Classificatie van arteriële hypertensie, bepaling van de mate van risico op ziekteVolgens de WHO wordt hypertensie volgens de etiologie ingedeeld in primair en secundair. Bij primaire (essentiële) hypertensie (HD) is de belangrijkste organische oorzaak van de stijging van de bloeddruk (BP) onbekend. Er wordt rekening gehouden met de combinatie van genetische factoren, externe invloeden en schendingen van interne reguleringsmechanismen.

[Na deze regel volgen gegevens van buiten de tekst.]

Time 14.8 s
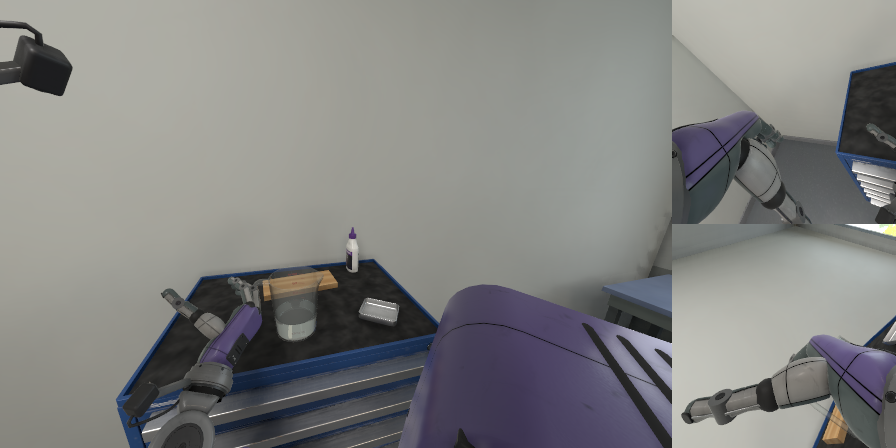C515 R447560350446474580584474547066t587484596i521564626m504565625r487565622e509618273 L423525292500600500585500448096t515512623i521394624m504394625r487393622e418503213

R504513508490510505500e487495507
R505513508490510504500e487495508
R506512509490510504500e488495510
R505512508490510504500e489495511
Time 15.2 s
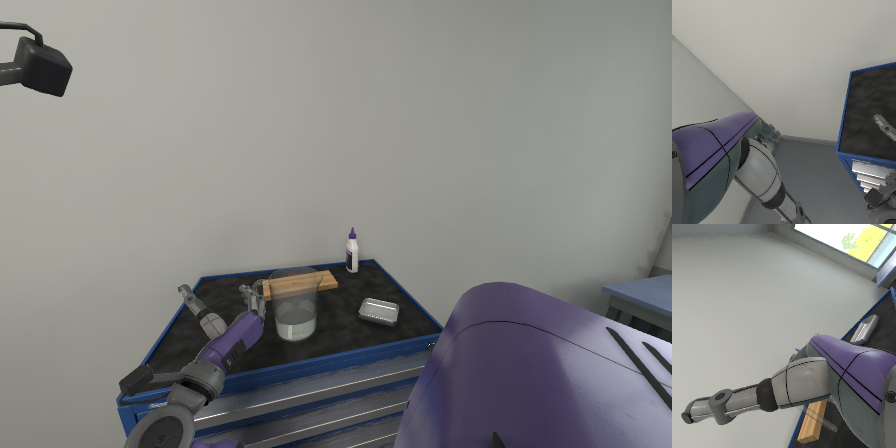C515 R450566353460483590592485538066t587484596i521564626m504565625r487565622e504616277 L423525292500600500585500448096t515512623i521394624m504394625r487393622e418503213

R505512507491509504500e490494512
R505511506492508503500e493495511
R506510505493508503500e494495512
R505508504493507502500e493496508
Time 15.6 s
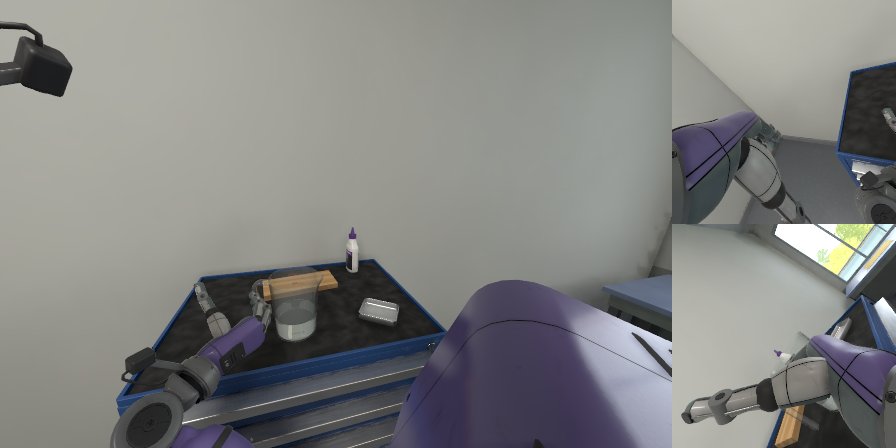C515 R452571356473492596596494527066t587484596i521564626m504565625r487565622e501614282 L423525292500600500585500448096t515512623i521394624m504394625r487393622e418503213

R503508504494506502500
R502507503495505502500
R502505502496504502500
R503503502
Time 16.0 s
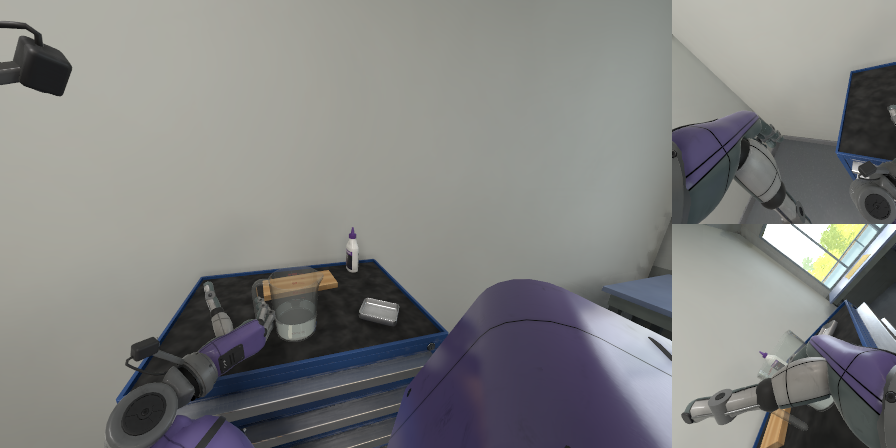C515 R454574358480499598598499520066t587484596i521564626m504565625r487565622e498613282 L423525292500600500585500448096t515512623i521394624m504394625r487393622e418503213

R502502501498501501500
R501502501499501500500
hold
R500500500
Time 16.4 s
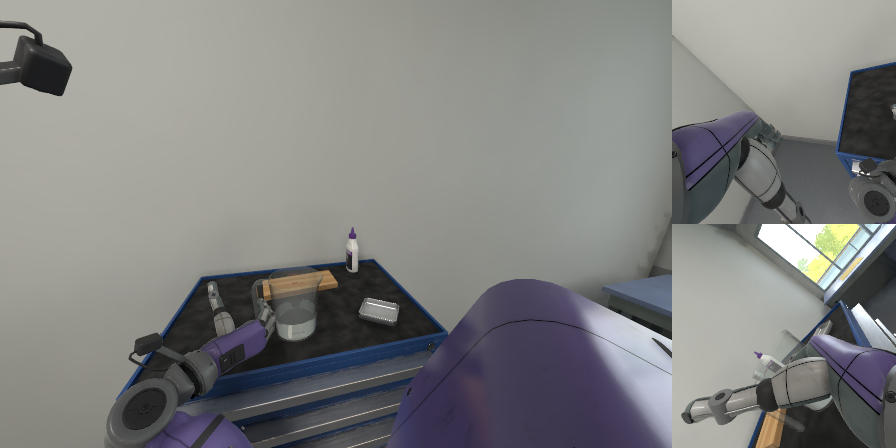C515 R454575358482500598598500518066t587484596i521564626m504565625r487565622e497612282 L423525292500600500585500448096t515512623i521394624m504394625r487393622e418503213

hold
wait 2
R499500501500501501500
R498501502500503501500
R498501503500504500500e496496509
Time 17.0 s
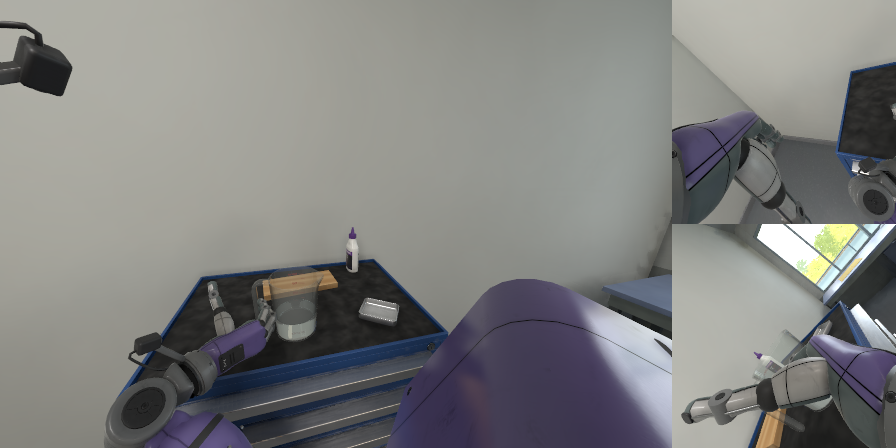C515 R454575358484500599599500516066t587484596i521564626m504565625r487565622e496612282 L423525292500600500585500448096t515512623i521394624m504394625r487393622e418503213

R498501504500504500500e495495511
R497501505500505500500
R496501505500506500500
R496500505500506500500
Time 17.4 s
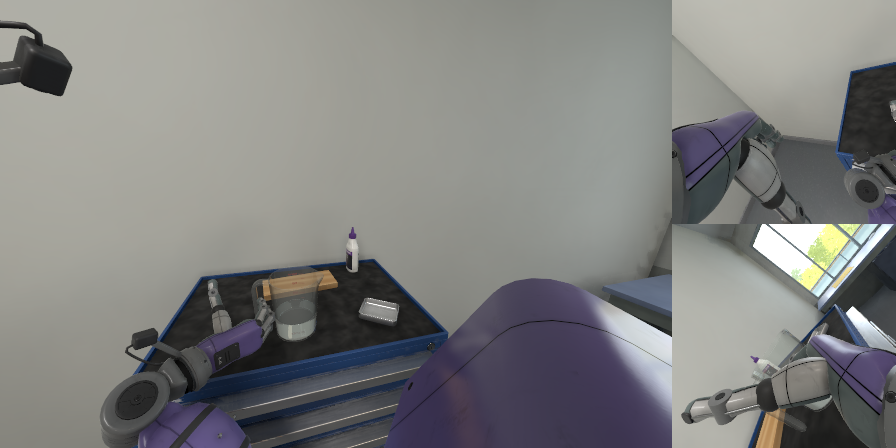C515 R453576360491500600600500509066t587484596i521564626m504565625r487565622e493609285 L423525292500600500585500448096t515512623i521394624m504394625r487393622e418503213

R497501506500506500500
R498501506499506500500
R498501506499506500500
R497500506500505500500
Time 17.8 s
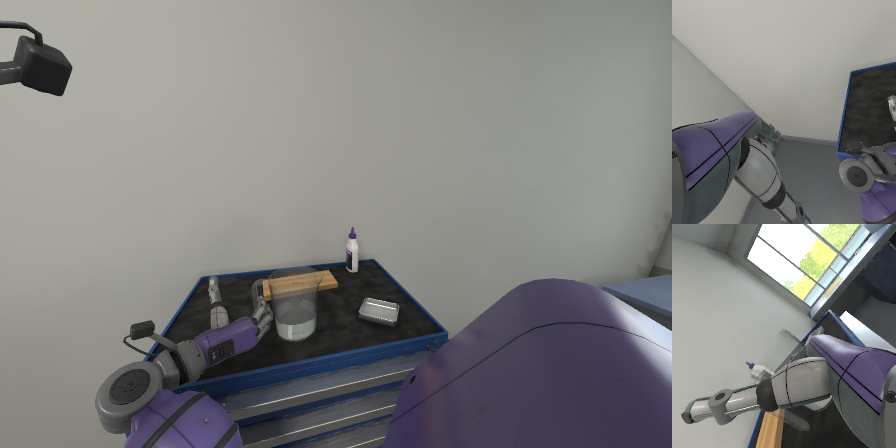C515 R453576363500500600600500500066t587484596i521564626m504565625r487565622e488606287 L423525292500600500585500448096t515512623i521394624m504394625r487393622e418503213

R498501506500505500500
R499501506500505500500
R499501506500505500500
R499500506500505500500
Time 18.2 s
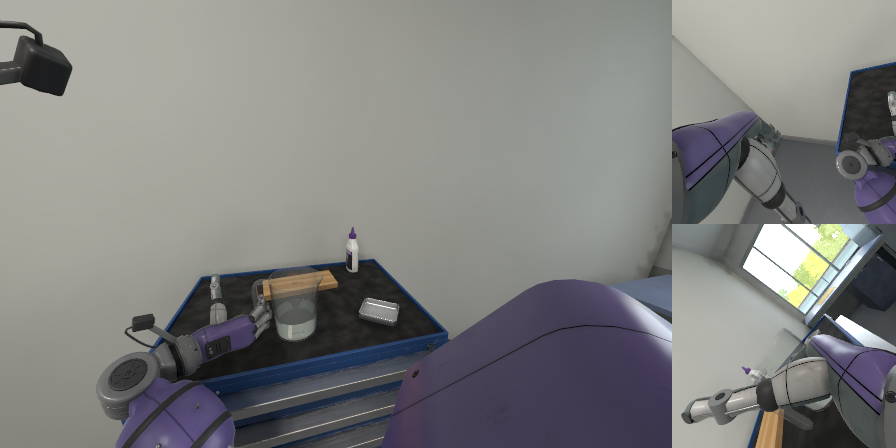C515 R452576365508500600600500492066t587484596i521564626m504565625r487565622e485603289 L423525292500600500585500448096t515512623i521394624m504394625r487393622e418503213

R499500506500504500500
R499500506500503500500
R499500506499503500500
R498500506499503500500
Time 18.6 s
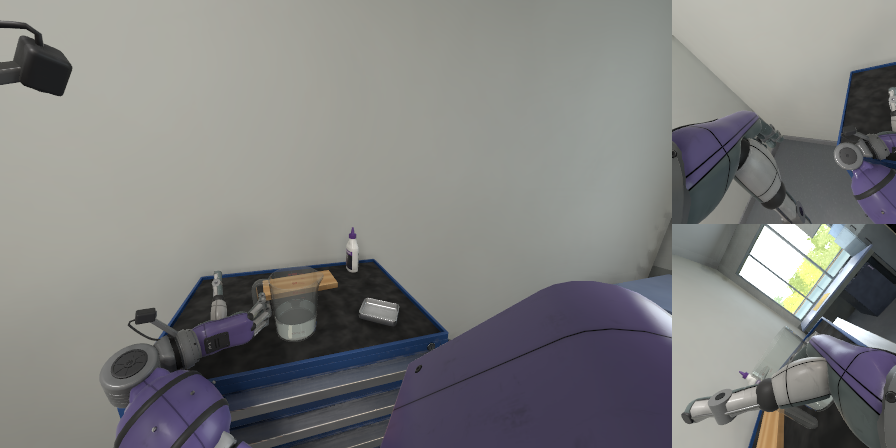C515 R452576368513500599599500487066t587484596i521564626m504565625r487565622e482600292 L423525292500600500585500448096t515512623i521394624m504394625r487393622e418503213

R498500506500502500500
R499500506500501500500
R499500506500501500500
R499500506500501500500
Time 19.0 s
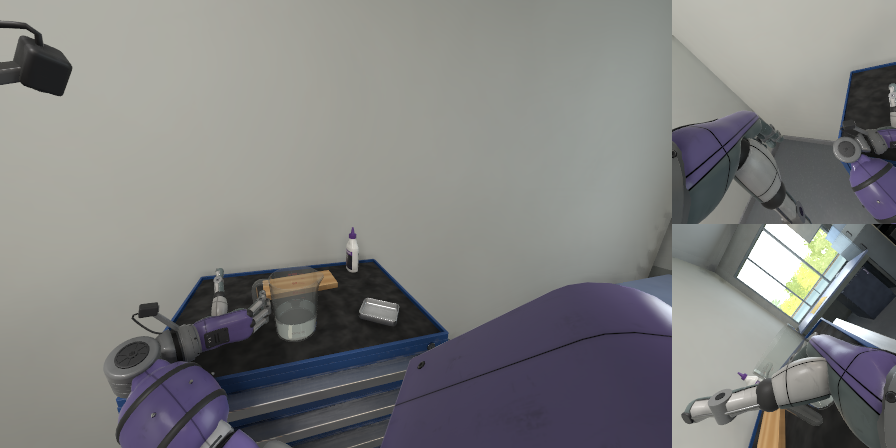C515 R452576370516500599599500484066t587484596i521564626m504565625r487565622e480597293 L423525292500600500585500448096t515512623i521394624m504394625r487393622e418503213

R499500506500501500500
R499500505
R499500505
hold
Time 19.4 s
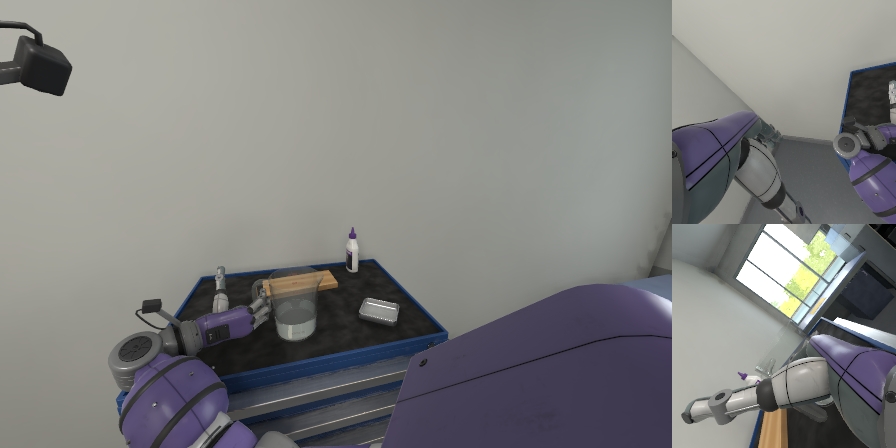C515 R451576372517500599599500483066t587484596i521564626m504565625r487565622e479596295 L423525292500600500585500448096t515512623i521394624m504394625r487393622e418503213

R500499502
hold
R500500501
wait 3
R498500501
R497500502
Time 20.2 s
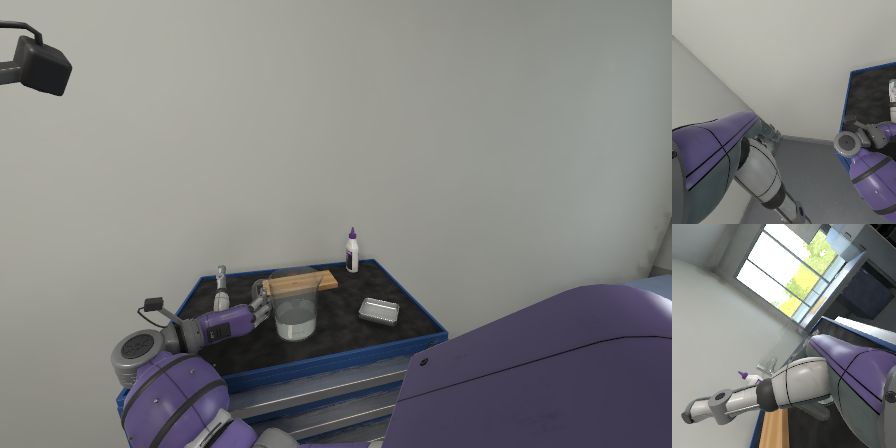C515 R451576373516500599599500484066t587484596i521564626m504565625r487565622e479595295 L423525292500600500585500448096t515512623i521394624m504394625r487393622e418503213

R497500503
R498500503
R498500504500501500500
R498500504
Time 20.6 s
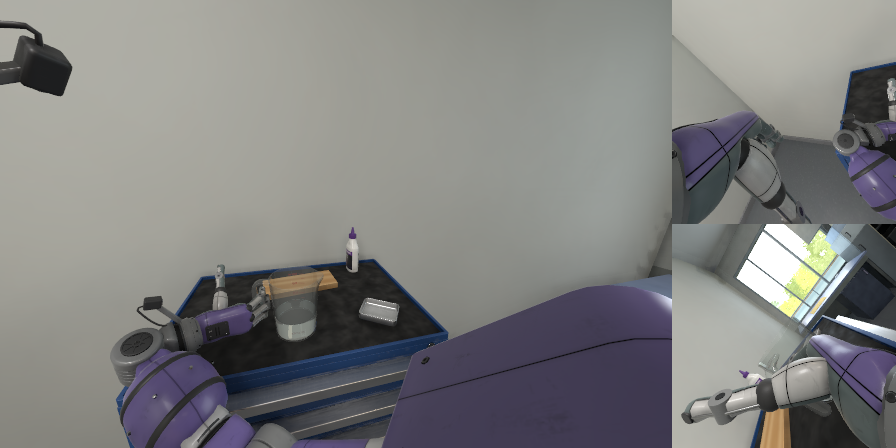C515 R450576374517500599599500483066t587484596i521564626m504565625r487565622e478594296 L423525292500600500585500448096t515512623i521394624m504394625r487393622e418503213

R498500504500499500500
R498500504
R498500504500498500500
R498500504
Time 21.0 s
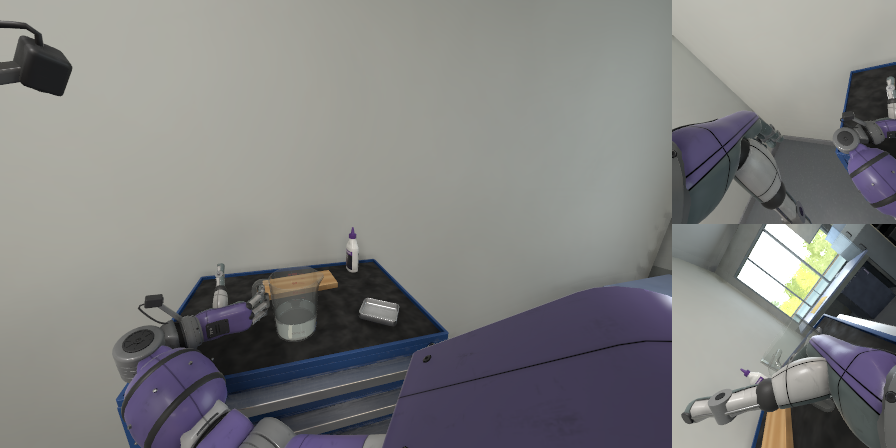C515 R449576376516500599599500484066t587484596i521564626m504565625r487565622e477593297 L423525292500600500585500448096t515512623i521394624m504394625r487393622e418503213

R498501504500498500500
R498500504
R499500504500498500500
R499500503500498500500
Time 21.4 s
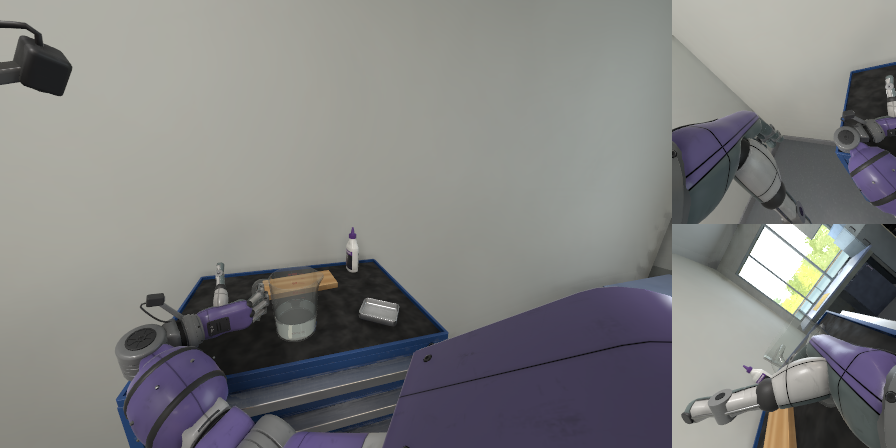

Primaire hypertensie is de meest voorkomende hypertensie, in ongeveer 95% van de gevallen. Er zijn 3 stadia van hypertensie:
Secundaire (symptomatische) hypertensie is een verhoging van de bloeddruk als symptoom van een onderliggende aandoening met een aanwijsbare oorzaak. De classificatie van secundaire arteriële hypertensie is als volgt:
Zwangerschapshypertensie kan leiden tot aangeboren ziekten van het kind, in het bijzonder retinopathie. Er zijn 2 fasen van retinopathie (premature en voldragen baby's):
Hypertensieve ziekte volgens het internationale systeem (volgens ICD-10):
De mate van hypertensie bepaalt ook de mate van uitdroging - uitdroging. In dit geval is de classificatie een gebrek aan water in het lichaam. Er zijn 3 graden van uitdroging:
Afhankelijk van de mate en het stadium van uitdroging, wordt decompensatie uitgevoerd door oplossingen te introduceren:
GB-fasenSubjectieve symptomen, vooral bij milde en matige stadia van hypertensie, zijn vaak afwezig, daarom wordt een verhoging van de bloeddruk vaak al gedetecteerd op het niveau van gevaarlijke indicatoren. Het ziektebeeld is verdeeld in 3 fasen. Elk stadium van arteriële hypertensie heeft typische symptomen, waaruit de classificatie van hypertensie voortkomt. Fase IIn stadium 1 van hypertensie klaagt de patiënt over hoofdpijn, vermoeidheid, hartkloppingen, desoriëntatie en slaapstoornissen. In stadium 1 GB zijn objectieve detecties op het hart, ECG, oculaire achtergrond, in laboratoriumonderzoeken aanwezig binnen het normale bereik. Fase IIIn stadium 2 van hypertensie zijn subjectieve klachten vergelijkbaar, tegelijkertijd zijn er tekenen van linkerventrikelhypertrofie, tekenen van hypertensieve angiopathie zijn aanwezig op het netvlies, microalbuminurie of proteïnurie in de urine. Soms is er een vermenigvuldiging van rode bloedcellen in het urinesediment. In stadium 2 van hypertensie zijn er geen symptomen van nierfalen. III trapIn het geval van stadium III hypertensie worden functionele stoornissen in organen die verband houden met een verhoogd risico bij hypertensie gediagnosticeerd:
Welk stadium of welke mate van hypertensie is het gevaarlijkst? Ondanks de verschillende symptomen zijn alle stadia en graden van arteriële hypertensie gevaarlijk; ze vereisen een passende systemische of symptomatische behandeling.. GradenIn overeenstemming met de indicatoren van arteriële druk (bloed), bepaald op het moment van diagnose, zijn er 3 graden van hypertensie:
Er is ook het vierde concept - de definitie van resistente (aanhoudende) hypertensie, waarbij zelfs met de juiste keuze van een combinatie van antihypertensiva de bloeddrukindicatoren niet onder 140/90 mm Hg dalen. st. Een duidelijker overzicht van de mate van arteriële hypertensie wordt weergegeven in de tabel. Hypertensieclassificatie en stratificatie van normale bloeddruk volgens de 2007 ESH / ESC-richtlijnen.